How Bazaarvoice moved 300 million shoppers to a new generation platform Part 1
{This is the first in a 3 part series of posts intended to tell an impressive story of how we have been able to achieve an epic rearchitecture of our core platform. Special thanks to all of those who have helped in review and editing the original white paper.}
At Bazaarvoice, we’ve pulled off an incredible feat, one that is such an enormous task that I’ve seen other companies hesitate to take on. We’ve learned a lot along the way and I wanted to share some of these experiences and lessons in hopes they may benefit others facing similar decisions.
The Beginning
Our original Product Ratings and Review service served us well for many years, though eventually encountered severe scalability challenges. Several aspects we wanted to change: a monolithic Java code base, fragile custom deployment, and server-side rendering. Creative use of tenant partitioning, data sharding and horizontal read scaling of our MySQL/Solr based architecture allowed us to scale well beyond our initial expectations.
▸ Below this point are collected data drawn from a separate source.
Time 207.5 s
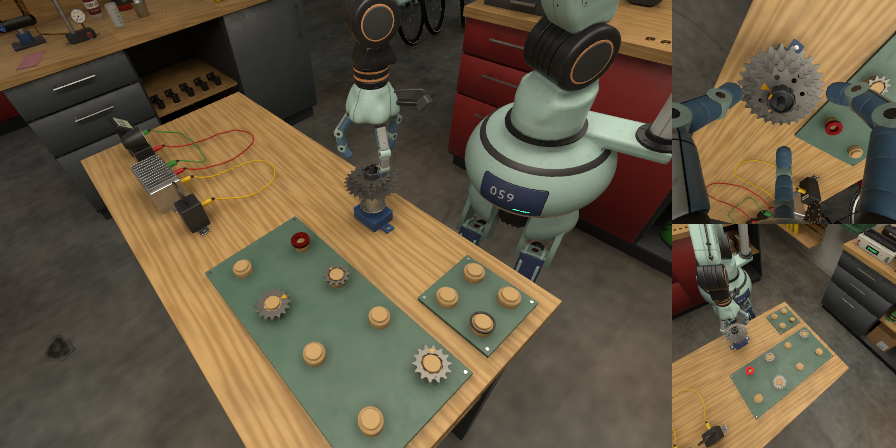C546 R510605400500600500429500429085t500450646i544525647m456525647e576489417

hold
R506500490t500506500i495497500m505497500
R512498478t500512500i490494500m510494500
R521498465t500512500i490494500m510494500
We’ve documented how we have accomplished this scaling on our developer blog in several past posts if you’d like to understand more. Still, time marches on and our clients have grown significantly in number and content over the years. New use cases have come along since the original design: emphasis on the mobile user and responsive design, accessibility, the emphasis on a growing network of consumer generated content flowing between brands and retailers, and the taking on of new social content that can come in floods from Twitter, Instagram, Facebook, etc.
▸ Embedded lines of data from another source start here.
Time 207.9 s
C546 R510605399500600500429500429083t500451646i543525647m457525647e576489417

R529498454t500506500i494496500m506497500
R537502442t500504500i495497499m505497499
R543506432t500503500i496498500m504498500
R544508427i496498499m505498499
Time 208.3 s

As you can imagine, since the product ratings and reviews in our system are displayed on thousands of retailer and brand websites around the world, the read traffic from review display far outweighs the write traffic from new reviews being created. So, the addition of clusters of Solr servers that are highly optimized for fast queries was a great scalability addition to our solution.
A highly simplified diagram of our classic architecture:
However, in addition to fast review display when a consumer visited a product page, another challenge started emerging out of our growing network of clients. This network is comprised of Brands like Adidas and Samsung who collect reviews on their websites from consumers who purchased the product and then want to “syndicate†those reviews to a set of retailer ecommerce sites where shoppers can benefit from them. Aside from the challenges of product matching which are very interesting, under the MySQL architecture this could mean the reviews could be copied over and over throughout this network. This approach worked for several years, but it was clear we needed a plan for the future.
As we grew, so did the challenge of an expanding volume of data in the master databases to serve across an expanding network of clients. This, together with the need to deliver more front-end web capability to our customers, drove us to what I hope you will find is a fascinating story of rearchitecture.